“WORKING CLASS HEROES” DI MILOŠ PUŠIĆ

In occasione del suo terzo lungometraggio, scelto come film d’apertura della terza edizione dei JOB FILM DAYS, Miloš Pušić narra, tra il serio e il faceto, una storia che si nutre di una messa scena cangiante e imprevedibile per mostrare la mancanza di tutele e diritti dei lavoratori in Serbia. Working Class Heroes racconta di un gruppo di operai edili alle prese con il completamento di un edificio in un clima di illegalità e corruzione. La società di costruzioni però li ha ingaggiati principalmente per far finta di lavorare, per convincere gli investitori, attraverso l’immagine distorta della televisione, della bontà del progetto. Il cantiere diventa quindi un set che alimenta il sogno, ormai marcio fino al midollo, della possibilità di convivere con queste condizioni.

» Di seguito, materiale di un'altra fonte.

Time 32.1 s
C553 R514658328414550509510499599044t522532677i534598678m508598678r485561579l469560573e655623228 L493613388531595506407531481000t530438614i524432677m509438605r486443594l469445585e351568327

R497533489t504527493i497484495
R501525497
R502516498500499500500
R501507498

«Nemmeno a Hollywood». Braco (Predrag Momčilović) il regista-capocantiere lo dice così spesso da cominciare quasi a crederci. Esattamente come Lidija (Jasna Đuričić), PR-produttrice di questo film low-budget, la quale, nonostante sappia benissimo che la situazione è completamente diversa da quella tutta rose e fiori dipinta dalla televisione locale, si autoconvince di essere costretta a perpetuare questa truffa. Anche gli operai-attori entrano in parte, il “Professore” (Boris Isaković), chiamato così per essere l’unico in possesso di un diploma, si persuade di essere uno dei protagonisti dei film di Capra interpretati da Gary Cooper, talmente pieno di umanità e di arguzia da riuscire a infondere nei suoi compagni la speranza necessaria per andare avanti. Questo immotivato ottimismo contagia anche il giovane collega Mali (Stefan Beronja), a un passo dal coronamento di una love story tanto semplice e ingenua da essere possibile solo in un film hollywoodiano.

Miloš Pušić sapientemente costruisce il miraggio facendo vivere gli operai esclusivamente all’interno di questo concretissimo non-luogo, mettendoli in posa davanti ai muri, fotografandoli come manichini, pupazzi manovrati da chi ha più potere ma persuasi, per poco, di poter dettare le condizioni della loro stessa vita. Ed è al massimo dell’entusiasmo che questa fantasia viene distrutta, curiosamente, con lo stesso strumento utilizzato da Tarantino nella sua ultima pellicola per raggiungere l’effetto opposto, ovvero la violenza esplicita. Se in C’era una volta a… Hollywood (2019) essa segnava l’ostentazione della falsità dell’universo tarantiniano, qui invece desta lo spettatore dal sogno, mostrandogli la dura e cruda verità, quella che nessuno vorrebbe vedere, noi in primis, ma anche i personaggi stessi. È proprio Lidija infatti a sfiorare lo sguardo della telecamera, ad avvertire implicitamente, con un’occhiata, che anche lei, a forza di far finta di niente, aveva cominciato a credere che andasse tutto bene, che lavorare in condizioni pessime non fosse peggio di dover stare a stretto contatto con il suo viscido capo (Aleksandar Đurica) e che la Serbia fosse, come testimoniato dal suo indice PIL, in evidente ripresa. In fondo lo dice la TV «It’s not a lie… if you believe it» Miloš Pušić però ci porta nel dietro le quinte della fabbrica dei sogni, a Novi Sad come a Hollywood.